Produces high-resolution (up to hundreds of nm)photonic devices in the visible and IR spectrum. Minimize aberrations or exotic light distributions, such as Bessel beams or optical vortexes, through arbitrary shape profiles of microlenses surface suitable for optical applications.
The Industry 4.0 paradigm makes it a necessity to track the functionality of each single device and to avoid counterfeiting. This is critical in the medical industry when a patient's condition is on the line. To combat this, cloud based individual tracking systems and highly advanced marking techniques must be employed. The Nanofactory allows the production of QR codes down to several micrometers on arbitrary material. Devices suffer no thermal damage or other side-effects outside of the marking area, crucial for maintaining functionality of medical device / components after marking.

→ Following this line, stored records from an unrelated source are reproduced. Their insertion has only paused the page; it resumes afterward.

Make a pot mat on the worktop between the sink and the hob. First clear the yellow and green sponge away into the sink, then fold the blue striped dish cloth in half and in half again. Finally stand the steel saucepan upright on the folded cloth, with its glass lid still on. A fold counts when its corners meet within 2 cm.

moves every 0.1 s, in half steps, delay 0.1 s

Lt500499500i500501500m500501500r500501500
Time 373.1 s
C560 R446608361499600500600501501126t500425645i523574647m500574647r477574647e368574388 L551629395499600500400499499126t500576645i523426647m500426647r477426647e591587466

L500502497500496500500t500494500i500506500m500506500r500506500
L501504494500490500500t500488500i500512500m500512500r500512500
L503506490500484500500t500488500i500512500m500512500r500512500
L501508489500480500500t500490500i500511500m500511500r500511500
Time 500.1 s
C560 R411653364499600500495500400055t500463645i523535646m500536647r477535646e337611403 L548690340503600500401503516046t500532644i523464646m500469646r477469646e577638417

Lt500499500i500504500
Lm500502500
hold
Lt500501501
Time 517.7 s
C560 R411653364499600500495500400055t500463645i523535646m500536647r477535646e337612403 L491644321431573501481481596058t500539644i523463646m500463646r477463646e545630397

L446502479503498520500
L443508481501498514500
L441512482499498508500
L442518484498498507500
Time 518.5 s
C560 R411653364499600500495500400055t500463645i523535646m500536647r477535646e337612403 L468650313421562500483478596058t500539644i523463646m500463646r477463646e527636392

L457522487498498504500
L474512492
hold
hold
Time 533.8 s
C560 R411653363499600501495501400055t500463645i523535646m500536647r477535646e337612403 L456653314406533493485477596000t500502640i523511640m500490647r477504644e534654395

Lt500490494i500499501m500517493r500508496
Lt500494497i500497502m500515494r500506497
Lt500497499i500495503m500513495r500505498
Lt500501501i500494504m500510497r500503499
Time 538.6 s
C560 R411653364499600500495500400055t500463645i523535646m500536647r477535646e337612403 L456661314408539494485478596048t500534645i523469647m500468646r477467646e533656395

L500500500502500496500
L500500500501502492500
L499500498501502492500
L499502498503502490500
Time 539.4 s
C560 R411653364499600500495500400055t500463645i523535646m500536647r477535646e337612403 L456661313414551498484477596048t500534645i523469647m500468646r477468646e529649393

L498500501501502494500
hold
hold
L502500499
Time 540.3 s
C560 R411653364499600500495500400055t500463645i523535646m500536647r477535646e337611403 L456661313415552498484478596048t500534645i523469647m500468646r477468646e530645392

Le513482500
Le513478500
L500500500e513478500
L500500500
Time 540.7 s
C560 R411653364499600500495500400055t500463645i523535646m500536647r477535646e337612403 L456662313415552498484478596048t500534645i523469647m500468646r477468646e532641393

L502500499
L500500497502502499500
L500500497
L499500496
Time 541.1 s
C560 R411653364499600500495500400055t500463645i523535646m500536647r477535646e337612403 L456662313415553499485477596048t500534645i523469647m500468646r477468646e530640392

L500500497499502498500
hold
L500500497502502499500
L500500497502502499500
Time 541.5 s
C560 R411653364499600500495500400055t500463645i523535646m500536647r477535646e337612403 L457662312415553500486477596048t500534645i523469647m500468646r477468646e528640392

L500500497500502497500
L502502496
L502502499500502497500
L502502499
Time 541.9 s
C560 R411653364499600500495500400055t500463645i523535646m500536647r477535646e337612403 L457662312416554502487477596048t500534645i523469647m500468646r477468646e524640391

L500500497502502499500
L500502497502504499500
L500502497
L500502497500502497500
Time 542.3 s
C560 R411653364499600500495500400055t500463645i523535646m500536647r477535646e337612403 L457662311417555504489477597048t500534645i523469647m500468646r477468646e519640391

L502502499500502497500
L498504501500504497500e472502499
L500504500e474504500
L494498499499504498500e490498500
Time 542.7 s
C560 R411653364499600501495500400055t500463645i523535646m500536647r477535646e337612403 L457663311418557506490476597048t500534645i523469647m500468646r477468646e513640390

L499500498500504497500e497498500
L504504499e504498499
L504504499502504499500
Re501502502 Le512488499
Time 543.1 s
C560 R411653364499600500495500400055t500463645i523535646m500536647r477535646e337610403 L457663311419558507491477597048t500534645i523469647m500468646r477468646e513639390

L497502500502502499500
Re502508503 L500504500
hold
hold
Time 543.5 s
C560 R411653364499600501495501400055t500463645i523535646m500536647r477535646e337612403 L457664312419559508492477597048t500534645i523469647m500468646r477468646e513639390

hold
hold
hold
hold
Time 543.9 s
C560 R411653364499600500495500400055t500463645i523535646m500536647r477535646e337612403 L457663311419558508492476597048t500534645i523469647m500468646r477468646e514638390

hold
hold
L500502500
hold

When liquid is confined within extremely small spaces (several hundred micrometers), non-trivial behavior can be exploited for drug development/production, life-sciences, fundamental research, and more. Amplified femtosecond lasers have been shown to be extremely capable in producing microfluidical components. Realized through both additive and subtractive manufacturing channels, arbitrary free form integrated elements and bonding can be realized with only one laser micro-machining setup.
With the natural trend of downsizing the mechanics in modern technology, it increasingly important to reduce the size of the mechanical elements. 3D femtosecond micro-manufacturing with the Nanofactory allows sub-micrometer scale elements to be produced. FS pulses allow the possibility of producing elements with a diverse range of materials, from polymers and glasses, dielectric crystals, or metals. Gears, springs, cantilevers, and other classical elements can be easily produced.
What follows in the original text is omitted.